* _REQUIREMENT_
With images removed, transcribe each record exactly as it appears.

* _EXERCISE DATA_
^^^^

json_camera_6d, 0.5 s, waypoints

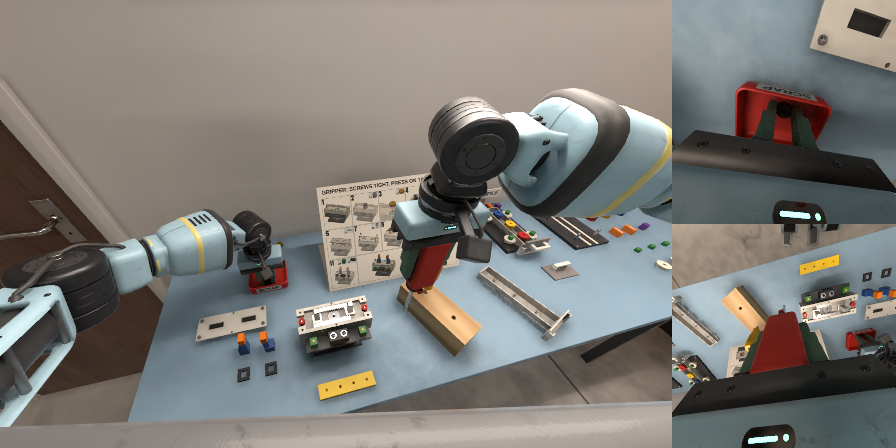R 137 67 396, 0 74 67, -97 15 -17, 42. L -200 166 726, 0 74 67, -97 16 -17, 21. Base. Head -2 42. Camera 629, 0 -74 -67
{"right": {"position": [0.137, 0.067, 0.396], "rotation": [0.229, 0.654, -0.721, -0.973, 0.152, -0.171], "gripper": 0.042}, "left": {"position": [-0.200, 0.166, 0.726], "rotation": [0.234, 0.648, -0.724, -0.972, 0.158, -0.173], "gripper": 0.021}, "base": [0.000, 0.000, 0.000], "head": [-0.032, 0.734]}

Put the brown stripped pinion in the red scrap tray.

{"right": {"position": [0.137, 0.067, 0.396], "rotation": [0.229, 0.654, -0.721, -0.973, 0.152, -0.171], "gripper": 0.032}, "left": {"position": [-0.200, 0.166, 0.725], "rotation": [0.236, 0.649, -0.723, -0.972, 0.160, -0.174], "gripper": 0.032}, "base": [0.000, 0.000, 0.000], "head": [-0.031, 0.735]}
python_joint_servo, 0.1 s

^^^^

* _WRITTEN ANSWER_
json_camera_6d, 0.5 s, waypoints

R 137 67 396, 0 74 67, -97 15 -17, 42. L -200 166 726, 0 74 67, -97 16 -17, 21. Base. Head -2 42. Camera 629, 0 -74 -67
{"right": {"position": [0.137, 0.067, 0.396], "rotation": [0.229, 0.654, -0.721, -0.973, 0.152, -0.171], "gripper": 0.042}, "left": {"position": [-0.200, 0.166, 0.726], "rotation": [0.234, 0.648, -0.724, -0.972, 0.158, -0.173], "gripper": 0.021}, "base": [0.000, 0.000, 0.000], "head": [-0.032, 0.734]}

Put the brown stripped pinion in the red scrap tray.

{"right": {"position": [0.137, 0.067, 0.396], "rotation": [0.229, 0.654, -0.721, -0.973, 0.152, -0.171], "gripper": 0.032}, "left": {"position": [-0.200, 0.166, 0.725], "rotation": [0.236, 0.649, -0.723, -0.972, 0.160, -0.174], "gripper": 0.032}, "base": [0.000, 0.000, 0.000], "head": [-0.031, 0.735]}
python_joint_servo, 0.1 s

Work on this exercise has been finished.